Lula defende ação mais firme do Brasil na OMC
Na entrevista depois do encontro, Lula defendeu uma ação mais firme do Brasil na Organização Mundial de Comércio (OMC). No mesmo tom adotado pelo pré-candidato tucano, José Serra, ao falar do tema Lula disse que os países ricos pregam o livre comércio mas criam barreiras aos produtos brasileiros.
— Acho que o Brasil tem que discutir isso na OMC. É lá que o Brasil precisa fazer com que seus representantes briguem para que haja uma relação mais equânime — disse o petista, respondendo à pergunta sobre a aprovação de subsídios aos produtos americanos nos Estados Unidos.

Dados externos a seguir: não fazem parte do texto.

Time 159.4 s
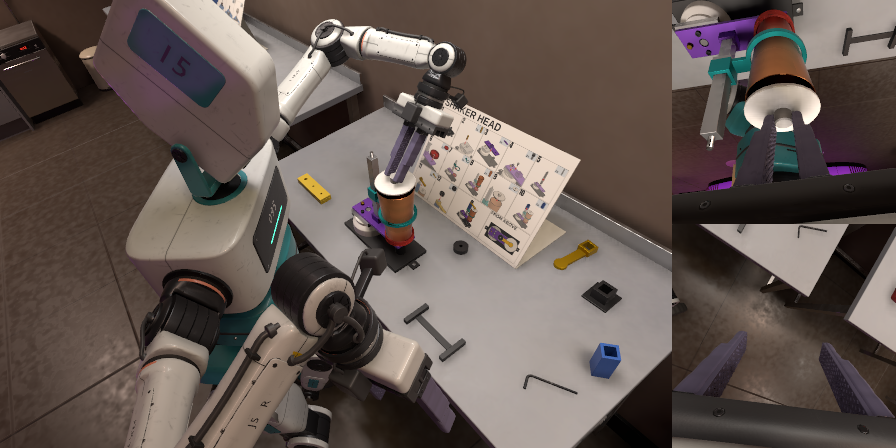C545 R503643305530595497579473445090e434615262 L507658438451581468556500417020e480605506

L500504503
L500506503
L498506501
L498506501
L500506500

O petista lembrou que, em janeiro de 2003, começam as negociações para a criação da Alca e disse que, nos moldes atuais, o acordo parece mais uma anexação:
— O livre comércio é uma coisa muito boa se houver participação justa entre os países. A Alca, tal como está, parece mais uma política de anexação do que de integração. É preciso criar mecanismo de proteção aos países em desenvolvimento como a União Européia criou para Portugal, Grécia e Espanha.
Segundo o porta-voz do petista, André Singer, Lula disse aos correspondentes que os investidores estrangeiros não serão atraídos por altas taxas de juros nem por oferta de patrimônio público a ser privatizado.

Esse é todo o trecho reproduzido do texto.